Agrippina, the Woman Who Would Rule Rome

Mother, sister, wife and lover and part of the Roman elite, Agrippina the Younger sought to escape the restrictions imposed on her sex.

The Gemma Claudia, an onyx cameo showing Claudius as Jupiter with his new wife Agrippina to the left, opposite her parents Germanicus and Agrippina the Elder, c. AD 49Wife of one emperor, sister of another, mother of a third and – if rumours are true – the incestuous lover of the latter two, Julia Agrippina the Younger dominated Roman imperial politics in a way that no woman before her had ever attempted. Ancient sources portray her as a scheming seductress and sexual siren, but their bias against powerful females may have skewed their perspective. Whatever the truth about her character, Agrippina’s life defined the second half of the Julio-Claudian era, the mid-first century AD, and her sensational murder helped bring that era to a gruesome close.

Agrippina’s fame has largely been eclipsed by that of Livia, wife of Augustus, the devious spider-woman so memorably portrayed by Robert Graves in his novel I, Claudius. Yet Agrippina was vastly more ambitious and successful than her notorious predecessor. Today, almost exactly two millennia after her birth, she stands out as the sole Roman woman to attempt to break the ultimate glass ceiling: to wield the power of a princeps, not just behind the scenes but before the astonished eyes of the senate, the army and the Roman political elite.

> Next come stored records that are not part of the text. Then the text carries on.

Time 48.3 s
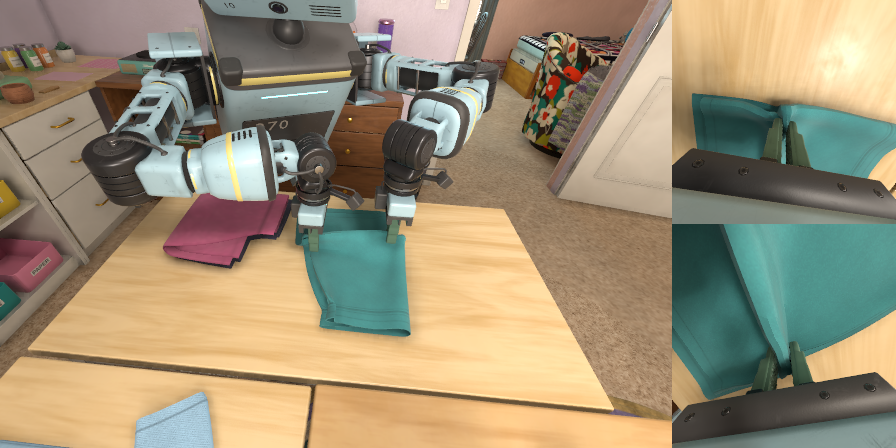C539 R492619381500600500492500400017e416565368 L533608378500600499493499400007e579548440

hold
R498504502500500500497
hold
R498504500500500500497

Agrippina’s birth (in AD 15) and her lineage brought her, from the start, into the male arena of contest and power. She was born in an army camp in Germany, the oldest daughter of Germanicus, the greatest general of his day, a man whom Augustus had marked as one of his two heirs. Her name, the same as her mother’s, emphasised her descent from Marcus Agrippa, Augustus’ favourite soldier, and his wife Julia, Augustus’ daughter. Her early life was spent on the northern frontier of the Roman world, as her father was often on campaign there.  Today the city of Cologne marks her connection to this frontier; its full Roman name was Colonia Agrippinensis.

As great-grandaughter to Augustus, Agrippina had high status within the unofficial royal dynasty that the Julian house had become by the turn of the millennium. Her descent from Germanicus would prove to be an even weightier political asset. Hailed as a conquering hero, then bitterly mourned after his sudden and mysterious death in AD 19, Germanicus was seen as the ideal leader Rome might have had, particularly in the eyes of the army. In the great man’s absence, Agrippina and her siblings were transformed into objects of surrogate adoration.

As Agrippina was soon to learn, in the perilous world of dynastic politics great assets can also be great liabilities. The emperor Tiberius, already suspected of a role in the death of Germanicus, came to detest the man’s widow and children, whom he thought capable of plotting against him. When Agrippina was only 14, he had the girl’s mother and two of her brothers arrested as conspirators. All three died miserably in prison, starved to death either by their own resolve or by the order of Tiberius. Meanwhile, aged 13, Agrippina had been married off by Tiberius to a notoriously brutish and cruel aristocrat named Ahenobarbus, a man more than 30 years her senior. She was learning at first hand how little control a Julian woman had over her own life.

The year AD 37 brought happy changes for Agrippina. Tiberius died after making Caligula, Agrippina’s brother, his joint heir and Caligula quickly eliminated his rival to gain sole rule. The handsome 25-year-old made symbolic moves to show that his three sisters were sharers of his power. Agrippina now moved about Rome in a carpentum, a covered two-wheeled cart reserved for dignitaries, with a lictor, an honorary escort who carried the bundled rods of high authority, riding before her. She saw her image, along with those of her two sisters, Livilla and Drusilla, circulating on the back of her brother’s coins.

That same year Agrippina gave birth to a son, Lucius Domitius Ahenobarbus, the first grandchild of the long-mourned Germanicus and one of the few male descendants of Augustus. Agrippina had gained stature on two fronts. One was the traditional path for Julian women, bearing potential successors to the throne. The other – semi-official inclusion in the regime of a reigning princeps – was new and intoxicating.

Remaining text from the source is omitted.